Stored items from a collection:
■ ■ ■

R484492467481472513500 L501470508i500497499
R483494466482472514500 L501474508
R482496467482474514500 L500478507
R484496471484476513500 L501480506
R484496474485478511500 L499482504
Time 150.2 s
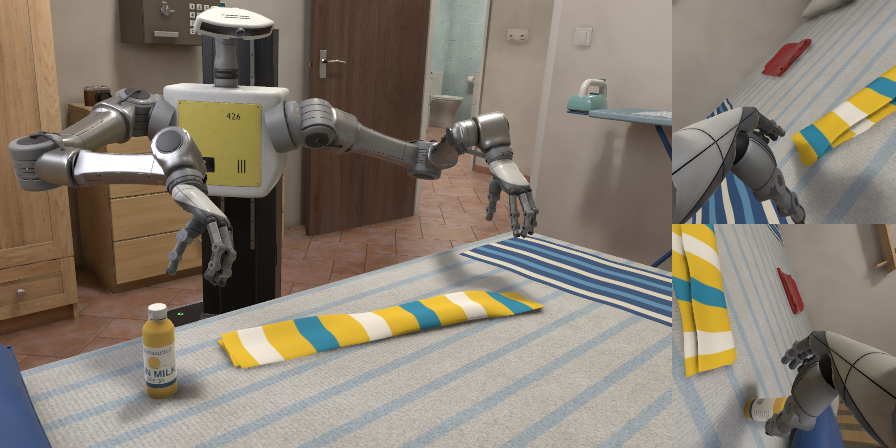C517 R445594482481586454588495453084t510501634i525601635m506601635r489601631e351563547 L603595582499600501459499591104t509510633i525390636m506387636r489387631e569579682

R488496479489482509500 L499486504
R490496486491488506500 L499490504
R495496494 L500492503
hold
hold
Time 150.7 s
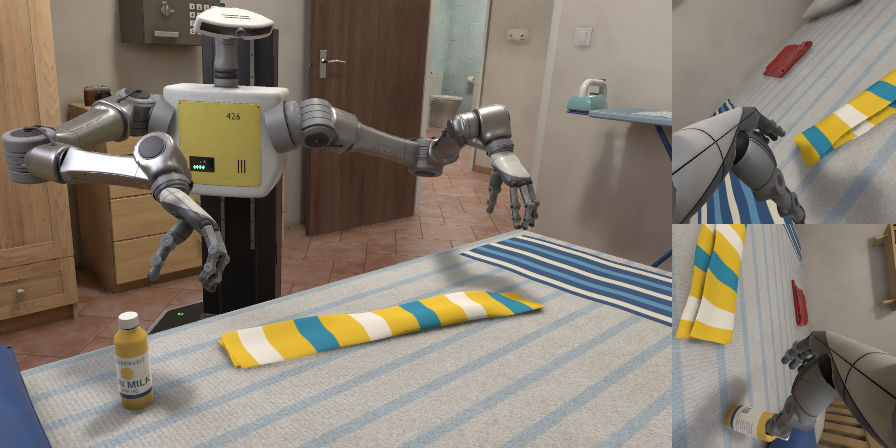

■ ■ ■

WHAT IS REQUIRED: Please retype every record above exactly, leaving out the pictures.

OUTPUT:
R484492467481472513500 L501470508i500497499
R483494466482472514500 L501474508
R482496467482474514500 L500478507
R484496471484476513500 L501480506
R484496474485478511500 L499482504
Time 150.2 s
C517 R445594482481586454588495453084t510501634i525601635m506601635r489601631e351563547 L603595582499600501459499591104t509510633i525390636m506387636r489387631e569579682

R488496479489482509500 L499486504
R490496486491488506500 L499490504
R495496494 L500492503
hold
hold
Time 150.7 s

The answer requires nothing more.